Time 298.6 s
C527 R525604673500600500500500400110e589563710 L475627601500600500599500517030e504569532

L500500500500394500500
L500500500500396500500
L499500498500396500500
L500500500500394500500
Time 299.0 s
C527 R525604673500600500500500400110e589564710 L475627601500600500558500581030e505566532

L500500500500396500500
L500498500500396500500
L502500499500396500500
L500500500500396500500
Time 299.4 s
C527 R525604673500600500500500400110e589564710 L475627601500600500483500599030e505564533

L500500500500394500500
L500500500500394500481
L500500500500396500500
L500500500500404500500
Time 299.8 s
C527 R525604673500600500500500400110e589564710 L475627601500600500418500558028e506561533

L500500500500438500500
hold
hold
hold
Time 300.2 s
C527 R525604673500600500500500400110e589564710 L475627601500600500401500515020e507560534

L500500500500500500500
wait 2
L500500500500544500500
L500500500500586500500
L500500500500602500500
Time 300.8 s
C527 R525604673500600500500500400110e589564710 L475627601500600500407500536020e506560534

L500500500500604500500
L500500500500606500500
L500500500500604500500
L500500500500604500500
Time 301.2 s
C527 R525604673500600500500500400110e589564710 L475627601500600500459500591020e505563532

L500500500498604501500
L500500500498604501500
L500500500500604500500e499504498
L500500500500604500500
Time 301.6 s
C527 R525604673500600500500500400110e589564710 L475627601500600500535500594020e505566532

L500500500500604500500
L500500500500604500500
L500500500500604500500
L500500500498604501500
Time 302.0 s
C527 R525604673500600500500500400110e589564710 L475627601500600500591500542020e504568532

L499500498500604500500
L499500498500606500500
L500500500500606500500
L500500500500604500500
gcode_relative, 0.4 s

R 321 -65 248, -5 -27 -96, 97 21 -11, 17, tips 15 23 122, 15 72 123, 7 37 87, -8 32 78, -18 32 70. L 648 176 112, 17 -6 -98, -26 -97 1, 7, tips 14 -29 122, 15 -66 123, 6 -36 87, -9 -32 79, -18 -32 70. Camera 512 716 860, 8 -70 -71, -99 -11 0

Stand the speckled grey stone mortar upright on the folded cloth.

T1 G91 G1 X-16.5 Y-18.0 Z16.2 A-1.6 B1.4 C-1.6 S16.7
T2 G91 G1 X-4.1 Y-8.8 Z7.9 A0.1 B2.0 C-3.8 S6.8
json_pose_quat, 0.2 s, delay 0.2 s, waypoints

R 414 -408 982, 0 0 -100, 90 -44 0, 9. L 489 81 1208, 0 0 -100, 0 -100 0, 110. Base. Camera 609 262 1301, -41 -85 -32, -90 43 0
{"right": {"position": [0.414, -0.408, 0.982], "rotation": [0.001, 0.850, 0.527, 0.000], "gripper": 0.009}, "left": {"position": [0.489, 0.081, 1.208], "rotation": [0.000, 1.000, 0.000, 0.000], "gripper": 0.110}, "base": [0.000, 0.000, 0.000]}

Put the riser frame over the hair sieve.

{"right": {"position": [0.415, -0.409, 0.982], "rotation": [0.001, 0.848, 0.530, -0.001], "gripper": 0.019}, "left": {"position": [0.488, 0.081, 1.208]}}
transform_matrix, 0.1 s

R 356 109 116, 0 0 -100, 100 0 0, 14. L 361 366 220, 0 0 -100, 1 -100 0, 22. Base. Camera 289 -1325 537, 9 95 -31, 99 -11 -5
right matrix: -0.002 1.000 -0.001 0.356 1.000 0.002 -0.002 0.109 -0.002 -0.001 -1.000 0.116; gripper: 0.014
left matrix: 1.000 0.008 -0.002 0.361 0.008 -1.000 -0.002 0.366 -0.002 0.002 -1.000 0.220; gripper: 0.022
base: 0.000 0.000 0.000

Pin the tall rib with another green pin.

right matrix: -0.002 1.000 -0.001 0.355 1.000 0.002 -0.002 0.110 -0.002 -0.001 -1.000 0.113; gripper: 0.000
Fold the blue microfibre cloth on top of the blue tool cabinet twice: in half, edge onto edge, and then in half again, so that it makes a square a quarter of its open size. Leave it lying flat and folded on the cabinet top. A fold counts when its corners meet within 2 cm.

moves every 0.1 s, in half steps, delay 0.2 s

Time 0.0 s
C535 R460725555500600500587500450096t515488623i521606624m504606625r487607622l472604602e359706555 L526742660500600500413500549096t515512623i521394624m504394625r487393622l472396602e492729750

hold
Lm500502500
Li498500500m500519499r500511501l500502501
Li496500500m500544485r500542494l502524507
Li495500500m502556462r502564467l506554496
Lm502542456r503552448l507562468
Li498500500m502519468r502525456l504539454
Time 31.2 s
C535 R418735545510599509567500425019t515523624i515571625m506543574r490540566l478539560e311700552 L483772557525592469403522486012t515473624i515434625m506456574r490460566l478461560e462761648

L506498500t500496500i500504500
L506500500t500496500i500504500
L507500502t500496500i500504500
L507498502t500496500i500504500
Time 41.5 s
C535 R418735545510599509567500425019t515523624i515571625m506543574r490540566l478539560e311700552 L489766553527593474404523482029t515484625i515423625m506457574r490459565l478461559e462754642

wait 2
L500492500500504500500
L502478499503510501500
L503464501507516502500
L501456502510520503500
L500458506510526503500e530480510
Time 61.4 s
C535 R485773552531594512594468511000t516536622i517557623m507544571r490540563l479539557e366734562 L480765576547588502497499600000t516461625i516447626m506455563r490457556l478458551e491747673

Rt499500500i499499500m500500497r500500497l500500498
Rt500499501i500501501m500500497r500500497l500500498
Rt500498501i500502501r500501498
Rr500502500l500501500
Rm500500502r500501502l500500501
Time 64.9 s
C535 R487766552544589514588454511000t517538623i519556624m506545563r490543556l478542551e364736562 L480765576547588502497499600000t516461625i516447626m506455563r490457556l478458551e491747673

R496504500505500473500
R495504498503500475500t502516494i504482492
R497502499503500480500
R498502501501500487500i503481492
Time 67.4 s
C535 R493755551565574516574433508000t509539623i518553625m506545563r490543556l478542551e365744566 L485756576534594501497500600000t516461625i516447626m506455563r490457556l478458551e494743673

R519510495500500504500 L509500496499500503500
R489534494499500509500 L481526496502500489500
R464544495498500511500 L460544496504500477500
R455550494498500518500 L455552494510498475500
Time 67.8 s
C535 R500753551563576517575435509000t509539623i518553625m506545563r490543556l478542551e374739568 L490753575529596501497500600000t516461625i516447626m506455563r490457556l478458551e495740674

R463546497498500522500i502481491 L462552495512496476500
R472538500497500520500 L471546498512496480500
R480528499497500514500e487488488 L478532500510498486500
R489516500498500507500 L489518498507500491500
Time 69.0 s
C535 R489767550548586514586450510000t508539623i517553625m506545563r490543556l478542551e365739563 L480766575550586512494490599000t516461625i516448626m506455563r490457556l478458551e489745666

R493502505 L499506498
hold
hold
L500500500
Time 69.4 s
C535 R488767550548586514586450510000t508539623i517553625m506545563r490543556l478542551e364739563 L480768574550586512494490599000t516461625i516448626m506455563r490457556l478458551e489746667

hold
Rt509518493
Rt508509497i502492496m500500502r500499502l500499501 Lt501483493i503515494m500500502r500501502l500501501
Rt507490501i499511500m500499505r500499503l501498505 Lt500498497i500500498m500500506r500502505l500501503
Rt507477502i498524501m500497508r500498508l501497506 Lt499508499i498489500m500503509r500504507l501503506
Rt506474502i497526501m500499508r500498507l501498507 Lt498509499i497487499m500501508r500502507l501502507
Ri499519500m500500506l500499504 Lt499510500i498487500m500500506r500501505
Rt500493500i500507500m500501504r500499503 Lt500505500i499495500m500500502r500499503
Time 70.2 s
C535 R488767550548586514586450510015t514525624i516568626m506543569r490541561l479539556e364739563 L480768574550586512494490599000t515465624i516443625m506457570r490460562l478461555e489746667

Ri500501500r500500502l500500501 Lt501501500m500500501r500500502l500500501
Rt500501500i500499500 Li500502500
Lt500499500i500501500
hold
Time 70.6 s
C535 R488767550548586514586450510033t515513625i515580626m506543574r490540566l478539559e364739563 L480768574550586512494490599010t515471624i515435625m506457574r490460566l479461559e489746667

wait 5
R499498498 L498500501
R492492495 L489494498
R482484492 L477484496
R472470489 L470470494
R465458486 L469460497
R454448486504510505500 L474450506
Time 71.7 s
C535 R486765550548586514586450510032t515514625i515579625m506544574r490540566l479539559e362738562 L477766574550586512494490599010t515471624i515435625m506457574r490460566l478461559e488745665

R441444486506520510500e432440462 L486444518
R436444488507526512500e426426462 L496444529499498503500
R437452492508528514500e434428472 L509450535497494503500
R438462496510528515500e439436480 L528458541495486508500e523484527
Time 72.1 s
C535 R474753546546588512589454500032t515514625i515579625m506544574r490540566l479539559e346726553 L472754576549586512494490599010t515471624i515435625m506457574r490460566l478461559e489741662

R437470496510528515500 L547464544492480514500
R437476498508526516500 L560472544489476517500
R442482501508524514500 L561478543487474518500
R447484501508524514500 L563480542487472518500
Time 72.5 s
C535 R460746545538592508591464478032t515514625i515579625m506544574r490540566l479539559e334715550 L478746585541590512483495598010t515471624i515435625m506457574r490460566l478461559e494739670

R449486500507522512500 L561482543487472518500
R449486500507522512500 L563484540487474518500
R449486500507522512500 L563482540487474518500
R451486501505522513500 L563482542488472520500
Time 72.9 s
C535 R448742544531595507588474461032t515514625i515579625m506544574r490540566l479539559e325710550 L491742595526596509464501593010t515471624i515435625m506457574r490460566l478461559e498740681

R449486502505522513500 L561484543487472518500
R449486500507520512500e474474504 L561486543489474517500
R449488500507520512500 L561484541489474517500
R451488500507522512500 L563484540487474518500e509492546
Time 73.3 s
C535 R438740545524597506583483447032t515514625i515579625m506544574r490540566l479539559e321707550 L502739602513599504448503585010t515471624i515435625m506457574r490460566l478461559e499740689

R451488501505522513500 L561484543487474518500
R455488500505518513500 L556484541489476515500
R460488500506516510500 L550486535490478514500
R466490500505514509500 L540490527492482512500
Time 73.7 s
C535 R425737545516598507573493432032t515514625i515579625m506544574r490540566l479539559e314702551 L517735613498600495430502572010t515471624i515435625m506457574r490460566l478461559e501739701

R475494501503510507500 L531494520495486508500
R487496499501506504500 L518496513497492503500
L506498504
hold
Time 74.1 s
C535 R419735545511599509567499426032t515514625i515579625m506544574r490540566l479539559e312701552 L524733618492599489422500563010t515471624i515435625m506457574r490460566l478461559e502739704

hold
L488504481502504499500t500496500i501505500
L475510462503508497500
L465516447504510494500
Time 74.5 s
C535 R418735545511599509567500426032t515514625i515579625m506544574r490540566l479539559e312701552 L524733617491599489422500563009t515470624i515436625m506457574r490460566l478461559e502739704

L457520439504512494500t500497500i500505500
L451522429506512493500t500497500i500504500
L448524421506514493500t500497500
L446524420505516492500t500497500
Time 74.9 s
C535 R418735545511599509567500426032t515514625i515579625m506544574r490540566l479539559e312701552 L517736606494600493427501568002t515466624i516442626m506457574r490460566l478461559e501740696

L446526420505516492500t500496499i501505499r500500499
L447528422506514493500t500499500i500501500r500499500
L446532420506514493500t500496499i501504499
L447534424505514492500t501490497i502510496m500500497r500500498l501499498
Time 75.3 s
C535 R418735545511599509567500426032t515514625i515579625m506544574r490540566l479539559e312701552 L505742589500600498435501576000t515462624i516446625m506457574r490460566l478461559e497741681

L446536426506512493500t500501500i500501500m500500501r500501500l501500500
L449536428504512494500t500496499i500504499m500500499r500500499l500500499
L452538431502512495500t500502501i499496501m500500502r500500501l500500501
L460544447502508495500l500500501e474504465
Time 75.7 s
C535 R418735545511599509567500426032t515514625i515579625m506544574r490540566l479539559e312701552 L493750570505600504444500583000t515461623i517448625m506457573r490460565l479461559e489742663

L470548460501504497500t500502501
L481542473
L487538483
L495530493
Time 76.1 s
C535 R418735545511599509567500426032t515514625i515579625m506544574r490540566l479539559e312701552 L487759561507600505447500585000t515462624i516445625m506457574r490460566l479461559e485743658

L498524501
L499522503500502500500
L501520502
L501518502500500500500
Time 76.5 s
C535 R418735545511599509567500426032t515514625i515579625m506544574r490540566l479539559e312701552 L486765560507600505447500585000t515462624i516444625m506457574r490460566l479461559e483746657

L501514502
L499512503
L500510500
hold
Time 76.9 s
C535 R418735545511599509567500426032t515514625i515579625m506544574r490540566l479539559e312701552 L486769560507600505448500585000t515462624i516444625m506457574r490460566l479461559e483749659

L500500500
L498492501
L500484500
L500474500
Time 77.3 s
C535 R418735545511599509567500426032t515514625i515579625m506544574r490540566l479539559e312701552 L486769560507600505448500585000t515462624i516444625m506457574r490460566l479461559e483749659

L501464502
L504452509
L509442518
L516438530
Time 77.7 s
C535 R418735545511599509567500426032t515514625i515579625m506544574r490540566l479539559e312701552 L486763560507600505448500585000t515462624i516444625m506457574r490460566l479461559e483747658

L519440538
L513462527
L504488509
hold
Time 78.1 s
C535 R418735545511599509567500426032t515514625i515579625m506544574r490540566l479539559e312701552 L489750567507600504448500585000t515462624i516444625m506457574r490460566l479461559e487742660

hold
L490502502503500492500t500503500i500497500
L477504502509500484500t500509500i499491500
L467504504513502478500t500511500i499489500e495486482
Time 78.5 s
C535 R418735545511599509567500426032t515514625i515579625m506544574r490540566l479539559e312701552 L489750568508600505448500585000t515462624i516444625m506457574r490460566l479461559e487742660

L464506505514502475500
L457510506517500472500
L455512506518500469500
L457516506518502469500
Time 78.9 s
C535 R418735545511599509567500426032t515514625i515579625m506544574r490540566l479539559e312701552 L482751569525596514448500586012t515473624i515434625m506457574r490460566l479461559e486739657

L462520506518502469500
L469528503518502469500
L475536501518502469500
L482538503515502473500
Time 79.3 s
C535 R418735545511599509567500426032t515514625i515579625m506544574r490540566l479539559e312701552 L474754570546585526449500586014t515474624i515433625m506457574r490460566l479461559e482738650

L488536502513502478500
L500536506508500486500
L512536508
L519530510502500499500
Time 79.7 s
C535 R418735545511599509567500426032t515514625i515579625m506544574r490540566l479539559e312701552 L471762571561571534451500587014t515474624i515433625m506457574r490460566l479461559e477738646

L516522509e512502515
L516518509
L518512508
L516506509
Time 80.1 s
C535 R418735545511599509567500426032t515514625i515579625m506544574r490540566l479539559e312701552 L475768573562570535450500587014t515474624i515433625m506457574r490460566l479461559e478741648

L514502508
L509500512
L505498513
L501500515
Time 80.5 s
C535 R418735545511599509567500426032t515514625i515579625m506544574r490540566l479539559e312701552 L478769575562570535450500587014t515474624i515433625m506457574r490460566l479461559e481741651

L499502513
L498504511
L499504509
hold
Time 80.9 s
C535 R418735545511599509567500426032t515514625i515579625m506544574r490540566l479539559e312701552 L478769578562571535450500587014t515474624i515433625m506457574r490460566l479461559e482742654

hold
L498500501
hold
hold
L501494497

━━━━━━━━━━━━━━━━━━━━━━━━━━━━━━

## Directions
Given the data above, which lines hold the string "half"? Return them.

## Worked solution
Fold the blue microfibre cloth on top of the blue tool cabinet twice: in half, edge onto edge, and then in half again, so that it makes a square a quarter of its open size. Leave it lying flat and folded on the cabinet top. A fold counts when its corners meet within 2 cm.
moves every 0.1 s, in half steps, delay 0.2 s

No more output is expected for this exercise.